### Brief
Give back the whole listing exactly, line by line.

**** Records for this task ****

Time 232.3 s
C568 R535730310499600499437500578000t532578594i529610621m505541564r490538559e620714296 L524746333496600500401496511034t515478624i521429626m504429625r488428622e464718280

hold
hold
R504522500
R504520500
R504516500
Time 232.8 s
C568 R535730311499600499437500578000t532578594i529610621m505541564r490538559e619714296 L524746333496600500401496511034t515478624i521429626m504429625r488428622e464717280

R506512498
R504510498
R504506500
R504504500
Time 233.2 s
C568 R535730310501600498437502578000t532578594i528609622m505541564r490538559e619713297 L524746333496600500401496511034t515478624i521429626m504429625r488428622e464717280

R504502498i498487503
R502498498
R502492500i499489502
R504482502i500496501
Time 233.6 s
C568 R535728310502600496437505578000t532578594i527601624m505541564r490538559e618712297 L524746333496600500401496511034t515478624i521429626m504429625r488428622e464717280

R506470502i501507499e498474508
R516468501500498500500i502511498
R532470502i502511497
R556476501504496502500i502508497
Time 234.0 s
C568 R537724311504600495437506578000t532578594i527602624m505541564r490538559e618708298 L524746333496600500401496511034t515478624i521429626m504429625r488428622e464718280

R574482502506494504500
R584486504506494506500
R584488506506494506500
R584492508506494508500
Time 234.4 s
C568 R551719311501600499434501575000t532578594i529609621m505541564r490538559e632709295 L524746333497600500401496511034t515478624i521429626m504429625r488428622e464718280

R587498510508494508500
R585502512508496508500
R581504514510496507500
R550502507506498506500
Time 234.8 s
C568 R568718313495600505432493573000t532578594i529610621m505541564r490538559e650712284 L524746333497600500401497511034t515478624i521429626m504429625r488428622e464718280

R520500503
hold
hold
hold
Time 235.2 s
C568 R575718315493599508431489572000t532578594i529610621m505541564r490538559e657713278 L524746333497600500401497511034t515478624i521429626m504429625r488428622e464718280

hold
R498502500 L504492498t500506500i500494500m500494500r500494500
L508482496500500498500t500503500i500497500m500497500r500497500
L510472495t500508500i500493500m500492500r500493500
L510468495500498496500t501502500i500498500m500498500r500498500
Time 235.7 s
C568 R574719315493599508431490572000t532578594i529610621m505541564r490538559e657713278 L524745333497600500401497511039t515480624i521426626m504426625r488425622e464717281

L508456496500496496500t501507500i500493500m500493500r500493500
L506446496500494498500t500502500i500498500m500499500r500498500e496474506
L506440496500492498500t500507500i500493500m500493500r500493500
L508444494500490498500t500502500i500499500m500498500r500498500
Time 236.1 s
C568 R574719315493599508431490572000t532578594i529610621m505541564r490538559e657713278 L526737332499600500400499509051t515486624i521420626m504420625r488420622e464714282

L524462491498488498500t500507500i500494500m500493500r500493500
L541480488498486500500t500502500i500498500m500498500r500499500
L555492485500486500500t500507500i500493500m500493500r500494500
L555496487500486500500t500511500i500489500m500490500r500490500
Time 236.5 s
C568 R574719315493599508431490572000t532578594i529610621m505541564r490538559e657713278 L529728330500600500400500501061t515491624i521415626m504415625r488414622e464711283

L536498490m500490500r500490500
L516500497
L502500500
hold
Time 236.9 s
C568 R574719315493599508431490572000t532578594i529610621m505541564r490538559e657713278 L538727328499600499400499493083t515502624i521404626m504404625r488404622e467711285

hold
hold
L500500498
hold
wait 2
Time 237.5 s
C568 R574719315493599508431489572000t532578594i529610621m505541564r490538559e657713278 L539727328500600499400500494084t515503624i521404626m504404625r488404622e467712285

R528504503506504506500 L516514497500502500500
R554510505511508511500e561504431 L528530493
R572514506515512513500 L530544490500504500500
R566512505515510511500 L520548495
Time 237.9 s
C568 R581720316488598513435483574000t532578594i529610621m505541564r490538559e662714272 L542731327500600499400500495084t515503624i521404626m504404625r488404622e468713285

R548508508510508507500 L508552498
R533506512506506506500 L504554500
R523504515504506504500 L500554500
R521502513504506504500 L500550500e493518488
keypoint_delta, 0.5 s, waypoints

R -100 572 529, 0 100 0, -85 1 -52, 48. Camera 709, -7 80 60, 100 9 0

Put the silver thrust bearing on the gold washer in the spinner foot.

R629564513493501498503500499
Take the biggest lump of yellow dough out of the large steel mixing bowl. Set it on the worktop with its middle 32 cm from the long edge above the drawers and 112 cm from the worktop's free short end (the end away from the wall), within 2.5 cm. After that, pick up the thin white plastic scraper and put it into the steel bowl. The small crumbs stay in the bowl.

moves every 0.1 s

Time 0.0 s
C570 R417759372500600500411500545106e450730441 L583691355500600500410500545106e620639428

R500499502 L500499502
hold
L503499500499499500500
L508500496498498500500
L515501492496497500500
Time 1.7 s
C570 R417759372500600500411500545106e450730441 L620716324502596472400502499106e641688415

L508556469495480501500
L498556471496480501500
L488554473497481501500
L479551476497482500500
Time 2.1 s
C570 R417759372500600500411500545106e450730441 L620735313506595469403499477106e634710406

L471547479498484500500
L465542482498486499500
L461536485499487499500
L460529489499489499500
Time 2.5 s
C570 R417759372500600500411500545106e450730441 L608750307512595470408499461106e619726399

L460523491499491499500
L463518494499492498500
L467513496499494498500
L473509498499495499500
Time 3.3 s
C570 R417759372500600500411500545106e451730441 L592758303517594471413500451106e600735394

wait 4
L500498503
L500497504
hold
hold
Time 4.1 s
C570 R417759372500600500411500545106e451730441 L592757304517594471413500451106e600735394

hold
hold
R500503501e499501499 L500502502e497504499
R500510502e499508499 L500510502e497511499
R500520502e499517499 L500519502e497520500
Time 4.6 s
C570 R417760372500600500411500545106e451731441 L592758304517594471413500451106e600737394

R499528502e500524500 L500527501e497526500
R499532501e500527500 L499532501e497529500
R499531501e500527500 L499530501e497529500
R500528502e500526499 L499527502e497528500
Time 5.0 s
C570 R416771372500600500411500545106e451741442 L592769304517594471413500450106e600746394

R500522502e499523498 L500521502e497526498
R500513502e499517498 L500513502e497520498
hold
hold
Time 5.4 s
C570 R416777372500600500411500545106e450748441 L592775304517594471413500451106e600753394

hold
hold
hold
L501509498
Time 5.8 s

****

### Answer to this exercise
Time 232.3 s
C568 R535730310499600499437500578000t532578594i529610621m505541564r490538559e620714296 L524746333496600500401496511034t515478624i521429626m504429625r488428622e464718280

hold
hold
R504522500
R504520500
R504516500
Time 232.8 s
C568 R535730311499600499437500578000t532578594i529610621m505541564r490538559e619714296 L524746333496600500401496511034t515478624i521429626m504429625r488428622e464717280

R506512498
R504510498
R504506500
R504504500
Time 233.2 s
C568 R535730310501600498437502578000t532578594i528609622m505541564r490538559e619713297 L524746333496600500401496511034t515478624i521429626m504429625r488428622e464717280

R504502498i498487503
R502498498
R502492500i499489502
R504482502i500496501
Time 233.6 s
C568 R535728310502600496437505578000t532578594i527601624m505541564r490538559e618712297 L524746333496600500401496511034t515478624i521429626m504429625r488428622e464717280

R506470502i501507499e498474508
R516468501500498500500i502511498
R532470502i502511497
R556476501504496502500i502508497
Time 234.0 s
C568 R537724311504600495437506578000t532578594i527602624m505541564r490538559e618708298 L524746333496600500401496511034t515478624i521429626m504429625r488428622e464718280

R574482502506494504500
R584486504506494506500
R584488506506494506500
R584492508506494508500
Time 234.4 s
C568 R551719311501600499434501575000t532578594i529609621m505541564r490538559e632709295 L524746333497600500401496511034t515478624i521429626m504429625r488428622e464718280

R587498510508494508500
R585502512508496508500
R581504514510496507500
R550502507506498506500
Time 234.8 s
C568 R568718313495600505432493573000t532578594i529610621m505541564r490538559e650712284 L524746333497600500401497511034t515478624i521429626m504429625r488428622e464718280

R520500503
hold
hold
hold
Time 235.2 s
C568 R575718315493599508431489572000t532578594i529610621m505541564r490538559e657713278 L524746333497600500401497511034t515478624i521429626m504429625r488428622e464718280

hold
R498502500 L504492498t500506500i500494500m500494500r500494500
L508482496500500498500t500503500i500497500m500497500r500497500
L510472495t500508500i500493500m500492500r500493500
L510468495500498496500t501502500i500498500m500498500r500498500
Time 235.7 s
C568 R574719315493599508431490572000t532578594i529610621m505541564r490538559e657713278 L524745333497600500401497511039t515480624i521426626m504426625r488425622e464717281

L508456496500496496500t501507500i500493500m500493500r500493500
L506446496500494498500t500502500i500498500m500499500r500498500e496474506
L506440496500492498500t500507500i500493500m500493500r500493500
L508444494500490498500t500502500i500499500m500498500r500498500
Time 236.1 s
C568 R574719315493599508431490572000t532578594i529610621m505541564r490538559e657713278 L526737332499600500400499509051t515486624i521420626m504420625r488420622e464714282

L524462491498488498500t500507500i500494500m500493500r500493500
L541480488498486500500t500502500i500498500m500498500r500499500
L555492485500486500500t500507500i500493500m500493500r500494500
L555496487500486500500t500511500i500489500m500490500r500490500
Time 236.5 s
C568 R574719315493599508431490572000t532578594i529610621m505541564r490538559e657713278 L529728330500600500400500501061t515491624i521415626m504415625r488414622e464711283

L536498490m500490500r500490500
L516500497
L502500500
hold
Time 236.9 s
C568 R574719315493599508431490572000t532578594i529610621m505541564r490538559e657713278 L538727328499600499400499493083t515502624i521404626m504404625r488404622e467711285

hold
hold
L500500498
hold
wait 2
Time 237.5 s
C568 R574719315493599508431489572000t532578594i529610621m505541564r490538559e657713278 L539727328500600499400500494084t515503624i521404626m504404625r488404622e467712285

R528504503506504506500 L516514497500502500500
R554510505511508511500e561504431 L528530493
R572514506515512513500 L530544490500504500500
R566512505515510511500 L520548495
Time 237.9 s
C568 R581720316488598513435483574000t532578594i529610621m505541564r490538559e662714272 L542731327500600499400500495084t515503624i521404626m504404625r488404622e468713285

R548508508510508507500 L508552498
R533506512506506506500 L504554500
R523504515504506504500 L500554500
R521502513504506504500 L500550500e493518488
keypoint_delta, 0.5 s, waypoints

R -100 572 529, 0 100 0, -85 1 -52, 48. Camera 709, -7 80 60, 100 9 0

Put the silver thrust bearing on the gold washer in the spinner foot.

R629564513493501498503500499
Take the biggest lump of yellow dough out of the large steel mixing bowl. Set it on the worktop with its middle 32 cm from the long edge above the drawers and 112 cm from the worktop's free short end (the end away from the wall), within 2.5 cm. After that, pick up the thin white plastic scraper and put it into the steel bowl. The small crumbs stay in the bowl.

moves every 0.1 s

Time 0.0 s
C570 R417759372500600500411500545106e450730441 L583691355500600500410500545106e620639428

R500499502 L500499502
hold
L503499500499499500500
L508500496498498500500
L515501492496497500500
Time 1.7 s
C570 R417759372500600500411500545106e450730441 L620716324502596472400502499106e641688415

L508556469495480501500
L498556471496480501500
L488554473497481501500
L479551476497482500500
Time 2.1 s
C570 R417759372500600500411500545106e450730441 L620735313506595469403499477106e634710406

L471547479498484500500
L465542482498486499500
L461536485499487499500
L460529489499489499500
Time 2.5 s
C570 R417759372500600500411500545106e450730441 L608750307512595470408499461106e619726399

L460523491499491499500
L463518494499492498500
L467513496499494498500
L473509498499495499500
Time 3.3 s
C570 R417759372500600500411500545106e451730441 L592758303517594471413500451106e600735394

wait 4
L500498503
L500497504
hold
hold
Time 4.1 s
C570 R417759372500600500411500545106e451730441 L592757304517594471413500451106e600735394

hold
hold
R500503501e499501499 L500502502e497504499
R500510502e499508499 L500510502e497511499
R500520502e499517499 L500519502e497520500
Time 4.6 s
C570 R417760372500600500411500545106e451731441 L592758304517594471413500451106e600737394

R499528502e500524500 L500527501e497526500
R499532501e500527500 L499532501e497529500
R499531501e500527500 L499530501e497529500
R500528502e500526499 L499527502e497528500
Time 5.0 s
C570 R416771372500600500411500545106e451741442 L592769304517594471413500450106e600746394

R500522502e499523498 L500521502e497526498
R500513502e499517498 L500513502e497520498
hold
hold
Time 5.4 s
C570 R416777372500600500411500545106e450748441 L592775304517594471413500451106e600753394

hold
hold
hold
L501509498
Time 5.8 s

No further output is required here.